Reputation: 17466
I want a regEx to match some text that contains both alpha and numeric chars. But I do NOT want it to match only alpha or numbers. E.g. in python:
s = '[mytaskid: 3fee46d2]: STARTED at processing job number 10022001'
# ^^^^^^^^ <- I want something that'll only match this part.
import re
rr = re.compile('([0-9a-z]{8})')
print 'sub=', rr.sub('########', s)
print 'findall=', rr.findall(s)
generates following output:
sub= [########: ########]: STARTED at ########ng job number ########
findall= ['mytaskid', '3fee46d2', 'processi', '10022001']
I want it to be:
sub= [mytaskid: ########]: STARTED at processing job number 10022001
findall= ['3fee46d2']
Any ideas... ??
In this case it's exactly 8 chars always, it would be even more wonderful to have a regEx that doesn't have {8}
in it, i.e. it can match even if there are more or less than 8 chars.
-- edit --
Question is more to understand if there is a way to write a regEx such that I can combine 2 patterns (in this case [0-9]
and [a-z]
) and ensure the matched string matches both patterns, but number of chars matched from each set is variable. E.g. s could also be
s = 'mytaskid 3fee46d2 STARTED processing job number 10022001'
-- answer --
Thanks to all for the answers, all them give me what I want, so everyone gets a +1 and the first one to answer gets the accepted answer. Although jerry explains it the best. :)

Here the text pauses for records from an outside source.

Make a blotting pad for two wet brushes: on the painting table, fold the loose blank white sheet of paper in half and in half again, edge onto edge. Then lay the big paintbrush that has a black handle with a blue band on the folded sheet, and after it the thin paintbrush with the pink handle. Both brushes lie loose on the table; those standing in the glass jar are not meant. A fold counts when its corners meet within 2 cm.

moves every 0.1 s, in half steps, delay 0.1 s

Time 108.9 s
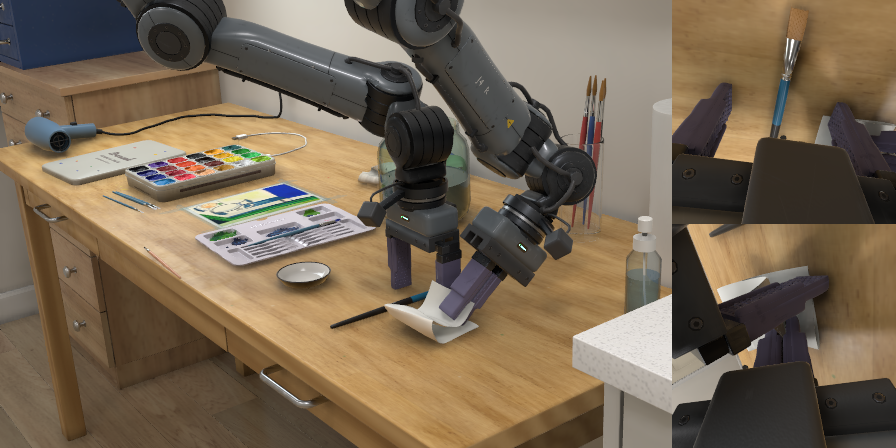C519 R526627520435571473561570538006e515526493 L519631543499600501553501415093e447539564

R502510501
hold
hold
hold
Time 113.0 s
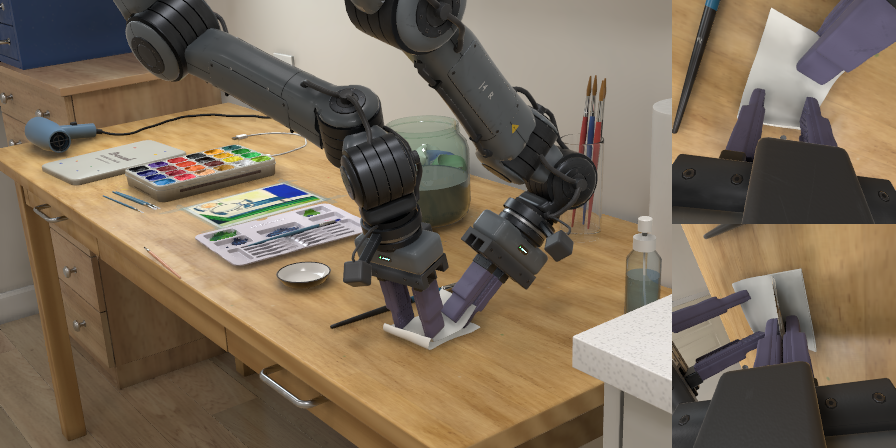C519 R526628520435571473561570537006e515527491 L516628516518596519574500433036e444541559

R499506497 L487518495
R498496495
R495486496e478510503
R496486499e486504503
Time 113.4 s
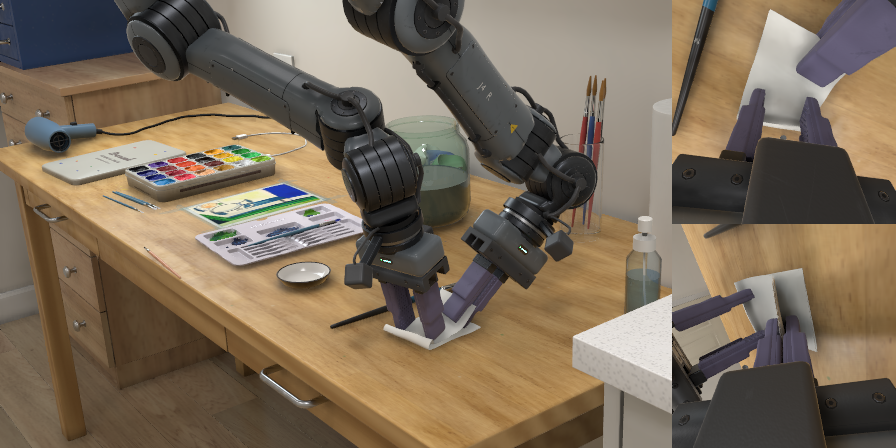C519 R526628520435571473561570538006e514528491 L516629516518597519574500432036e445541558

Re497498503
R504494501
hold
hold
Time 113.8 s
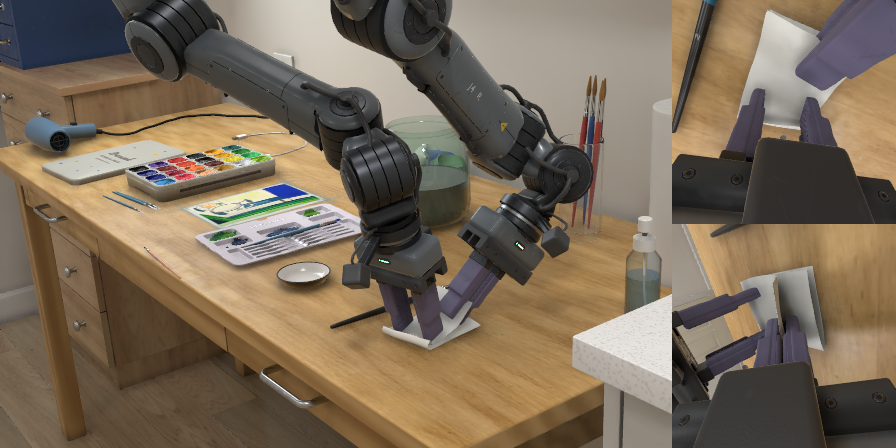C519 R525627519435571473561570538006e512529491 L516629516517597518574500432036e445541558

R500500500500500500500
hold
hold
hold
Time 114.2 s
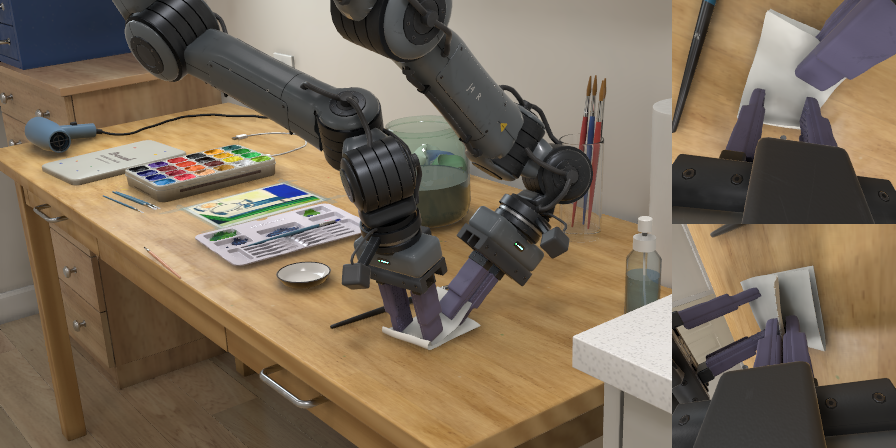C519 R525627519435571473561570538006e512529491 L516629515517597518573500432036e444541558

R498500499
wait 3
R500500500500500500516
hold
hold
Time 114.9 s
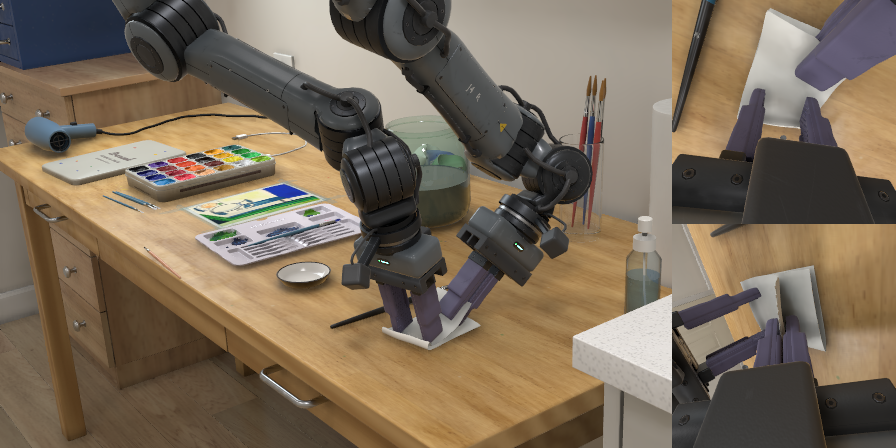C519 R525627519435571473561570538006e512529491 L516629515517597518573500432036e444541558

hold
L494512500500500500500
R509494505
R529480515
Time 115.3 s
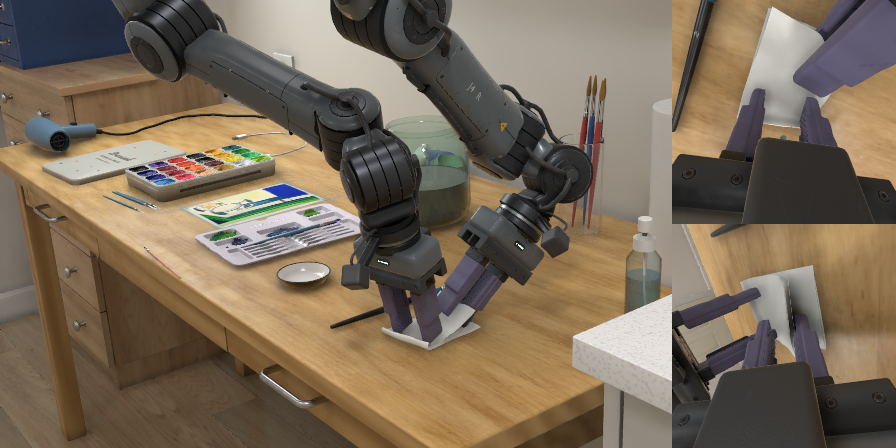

If anyone is a stickler for performance, there is nothing to choose from, they're all the same.
s = '[mytaskid: 3fee46d2]: STARTED at processing job number 10022001'
# ^^^^^^^^ <- I want something that'll only match this part.
def testIt(regEx):
from timeit import timeit
s = '[mytaskid: 3333fe46d2]: STARTED at processing job number 10022001'
assert (re.sub('\\b(?=[a-z0-9]*[0-9])[a-z0-9]*[a-z][a-z0-9]*\\b', '########', s) ==
'[mytaskid: ########]: STARTED at processing job number 10022001'), '"%s" does not work.' % regEx
print 'sub() with \'', regEx, '\': ', timeit('rr.sub(\'########\', s)', number=500000, setup='''
import re
s = '%s'
rr = re.compile('%s')
''' % (s, regEx)
)
print 'findall() with \'', regEx, '\': ', timeit('rr.findall(s)', setup='''
import re
s = '%s'
rr = re.compile('%s')
''' % (s, regEx)
)
testIt('\\b[0-9a-z]*(?:[a-z][0-9]|[0-9][a-z])[0-9a-z]*\\b')
testIt('\\b[a-z\d]*(?:\d[a-z]|[a-z]\d)[a-z\d]*\\b')
testIt('\\b(?=[a-z0-9]*[0-9])[a-z0-9]*[a-z][a-z0-9]*\\b')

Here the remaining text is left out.